Tagbumgyal est considéré, tant par les critiques littéraires et les auteurs tibétains que par les chercheurs en littérature tibétaine, comme un acteur majeur de la scène littéraire tibétaine. Il a été l’objet de colloques, d’anthologies de ses nouvelles, de nombreux articles de critique littéraire et récemment de travaux de master à l’Université des nationalités de Pékin. Il a été traduit principalement en chinois et en japonais. Il est aussi traduit en allemand, en anglais et en français mais ce petit nombre de traductions dans des langues occidentales est très récent.
La nouvelle « Le chien de garde » a été écrite en 1990 – il s’agit donc d’un écrit de jeunesse – et republiée dans une des anthologies des nouvelles de Tagbumgyal, appartenant à la Collection des Écrivains du Tibet du XXIe siècle (Maison d’édition des nationalités du Qinghai, 2009). Elle a été traduite en japonais par Izumi Hoshi, de l’Université de Tokyo. Cette nouvelle a été reprise et légèrement remaniée par l’auteur en 2017 pour la publication dans un nouveau recueil de neuf nouvelles dont les chiens sont des personnages à part entière et c’est cette dernière version qui est traduite ici. Ce texte, quoique très court par rapport à la plupart des autres nouvelles de cet auteur, est représentatif de l’écriture de Tagbumgyal, tant par son thème que par la façon distanciée, indulgente ou mordante, de traiter des relations interhumaines. Le thème du chien, en effet, parcourt les nouvelles de Tagbumgyal. Interrogé à ce sujet, il a donné un début d’explication : « Dans la vie [de pasteur nomade], les chiens sont des amis fiables des hommes. Ils sont les animaux les plus proches des humains et peuvent comprendre leurs sentiments, […]. Dans nos romans, nous utilisons l’affection des gens pour leurs chiens ainsi que le caractère des chiens pour analyser et comprendre les hommes »1.
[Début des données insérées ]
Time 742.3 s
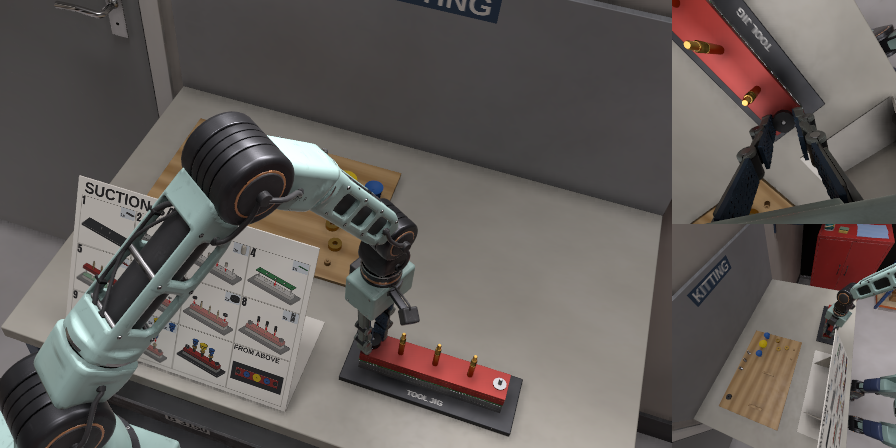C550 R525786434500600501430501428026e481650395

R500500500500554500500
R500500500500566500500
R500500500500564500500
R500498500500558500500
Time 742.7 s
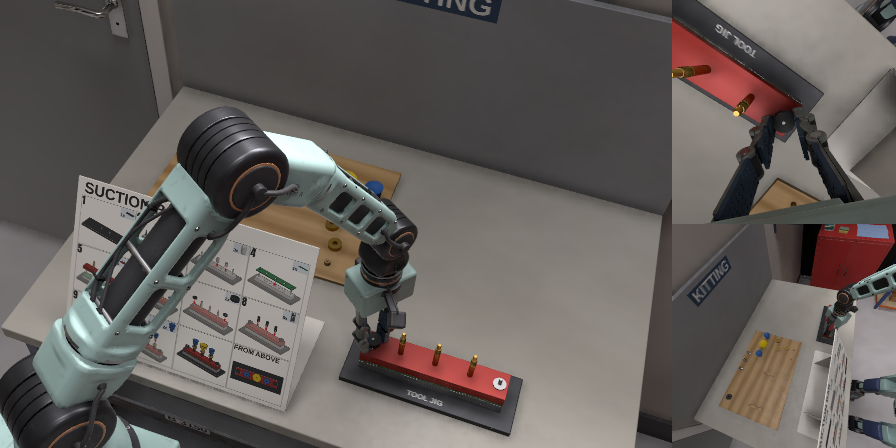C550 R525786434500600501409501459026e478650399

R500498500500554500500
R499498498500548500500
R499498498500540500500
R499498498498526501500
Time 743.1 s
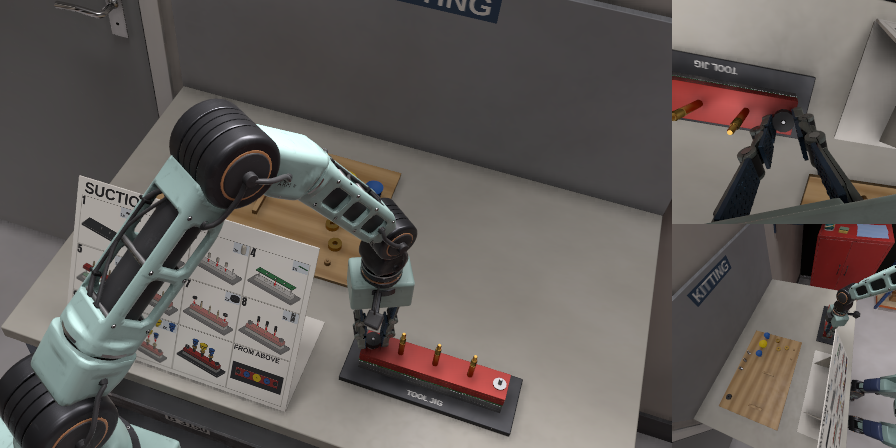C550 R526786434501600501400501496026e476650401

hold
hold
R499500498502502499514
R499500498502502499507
Mais cet auteur, imprégné d’images du pastoralisme nomade, vit et exerce son second métier de professeur en ville ; il est donc un excellent observateur aussi bien du monde rural tibétain et de ses changements que d’une société urbaine et bureaucratique. Ses quelques fictions qui ont pour cadre les petites villes et les « bureaux », c’est-à-dire la très lourde et pléthorique administration mise en place par le Parti communiste chinois depuis son arrivée au pouvoir en Chine en 1949, et sa mainmise sur le Tibet depuis les années 1950,se distinguent par un ton plus âpre et une moindre indulgence à l’égard des personnages.
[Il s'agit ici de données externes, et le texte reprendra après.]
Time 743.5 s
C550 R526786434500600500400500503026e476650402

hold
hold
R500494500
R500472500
On remarquera dans cette nouvelle le regard du chien-narrateur : il ne comprend pas les paroles des humains mais il observe les expressions des visages, les relations de pouvoir, les incohérences entre ce qu’on attend de lui en théorie et ce que les hiérarchies sociales imposent. Apparaissent aussi des personnes récurrents de l’univers de Tagbumgyal tels que le chef avide et colérique, vraisemblablement corrompu, et le rinpoché (littéralement « grand précieux », terme d’adresse déférent envers les lamas au Tibet) qui semble fort peu respecter ses vœux monastiques. Il convient de noter l’utilisation par l’auteur, à propos de ce rinpoché, de ce qui pourrait être un détail inutile, « il avait fait un nœud à la queue de son cheval alezan », mais qui semble tout au contraire un indice de sa suffisance lorsqu’on sait que nouer la queue de son cheval, pour les jeunes gens, est une façon de fanfaronner. Si on associe ce détail à l’image comique du religieux que le chien-narrateur s’ingénie à faire tomber « dans un flamboiement de rouge », on comprend l’art de Tagbumgyal de montrer sans longue description, de se moquer sans insistance, de raconter l’inacceptable sans avoir l’air d’y toucher.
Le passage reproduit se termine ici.